Petitioners, university and its auxiliary association, denied real party in interest newspaper's request for certain documents under the California Public Records Act (CPRA), Cal. Gov't Code § 6250 et seq. The newspaper filed a petition for writ of mandate. The respondent court ordered disclosure by the university and the association. The petitioners filed original petitions for writ of mandate and/or prohibition challenging that order.

The newspaper sought the undisclosed identities of licensees who purchased luxury suites in the university's arena, and the license agreements.
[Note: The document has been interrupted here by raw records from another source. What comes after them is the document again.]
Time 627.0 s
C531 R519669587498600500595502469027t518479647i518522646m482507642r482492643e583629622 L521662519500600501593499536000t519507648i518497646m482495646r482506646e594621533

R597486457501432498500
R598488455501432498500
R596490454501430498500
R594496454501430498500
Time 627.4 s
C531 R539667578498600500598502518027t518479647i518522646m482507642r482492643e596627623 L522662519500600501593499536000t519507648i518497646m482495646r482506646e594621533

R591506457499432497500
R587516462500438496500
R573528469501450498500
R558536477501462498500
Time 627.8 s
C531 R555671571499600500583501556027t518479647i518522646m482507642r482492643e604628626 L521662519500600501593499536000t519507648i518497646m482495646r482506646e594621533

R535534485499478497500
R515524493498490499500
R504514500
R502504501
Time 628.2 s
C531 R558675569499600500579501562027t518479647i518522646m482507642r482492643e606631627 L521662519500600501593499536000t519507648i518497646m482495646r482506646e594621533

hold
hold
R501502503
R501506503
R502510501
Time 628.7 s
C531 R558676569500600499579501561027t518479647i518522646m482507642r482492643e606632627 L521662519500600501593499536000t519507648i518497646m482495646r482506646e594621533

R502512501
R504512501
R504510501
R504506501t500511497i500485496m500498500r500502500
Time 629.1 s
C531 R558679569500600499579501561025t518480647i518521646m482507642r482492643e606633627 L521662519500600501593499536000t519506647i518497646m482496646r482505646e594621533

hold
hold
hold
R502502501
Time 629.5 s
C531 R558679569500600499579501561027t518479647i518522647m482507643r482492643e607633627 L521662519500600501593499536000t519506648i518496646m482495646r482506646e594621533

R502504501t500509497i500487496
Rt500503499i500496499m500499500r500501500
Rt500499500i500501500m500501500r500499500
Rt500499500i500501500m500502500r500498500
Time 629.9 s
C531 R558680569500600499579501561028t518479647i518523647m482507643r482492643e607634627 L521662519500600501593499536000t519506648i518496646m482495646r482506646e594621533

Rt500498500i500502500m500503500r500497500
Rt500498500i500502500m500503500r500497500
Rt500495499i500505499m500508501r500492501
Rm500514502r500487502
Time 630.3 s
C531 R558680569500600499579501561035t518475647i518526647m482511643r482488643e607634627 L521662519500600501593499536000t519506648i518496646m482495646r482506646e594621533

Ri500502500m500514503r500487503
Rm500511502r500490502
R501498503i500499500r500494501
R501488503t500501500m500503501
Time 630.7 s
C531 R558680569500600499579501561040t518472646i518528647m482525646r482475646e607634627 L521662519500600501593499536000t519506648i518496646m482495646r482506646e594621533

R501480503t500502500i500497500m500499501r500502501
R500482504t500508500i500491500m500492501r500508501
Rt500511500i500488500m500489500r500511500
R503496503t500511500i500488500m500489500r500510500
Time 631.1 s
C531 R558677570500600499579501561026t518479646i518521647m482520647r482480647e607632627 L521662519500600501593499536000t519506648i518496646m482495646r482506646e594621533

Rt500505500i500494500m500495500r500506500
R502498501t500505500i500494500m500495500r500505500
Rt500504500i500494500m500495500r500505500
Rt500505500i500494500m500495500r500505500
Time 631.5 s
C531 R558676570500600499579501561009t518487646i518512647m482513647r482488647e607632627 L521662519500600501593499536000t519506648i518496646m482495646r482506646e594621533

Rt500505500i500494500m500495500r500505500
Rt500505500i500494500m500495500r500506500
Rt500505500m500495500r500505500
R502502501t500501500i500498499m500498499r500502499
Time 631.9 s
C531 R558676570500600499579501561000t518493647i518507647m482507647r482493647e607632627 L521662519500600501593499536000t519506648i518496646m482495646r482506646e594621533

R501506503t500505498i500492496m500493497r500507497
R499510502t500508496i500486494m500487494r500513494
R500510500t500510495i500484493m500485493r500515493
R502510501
The appellate court held that the documents were public records as they were "used" and/or "retained" by the university as required under Cal. Gov't Code § 6252(e), and they related to the conduct of public business, specifically, the operation of a public facility on land owned by a public university, financed, in part, by public funds. There were no applicable exceptions to disclosure. Under Cal. Gov't Code § 6255, the public interest in disclosure of the records, i.e., whether resources were spent for the benefit of the community at large or only a limited few, or whether any favoritism or advantage was shown, was not outweighed by the public interest in nondisclosure. The Business lawyer Orange county university did not show that licensees expected confidentiality, or that either donations or license agreements would be cancelled. Thus, the university failed to meet its burden of demonstrating a clear overbalance on the side of confidentiality. Finally, the auxiliary association was not a "state agency" under the CPRA, so it was not subject to disclosure.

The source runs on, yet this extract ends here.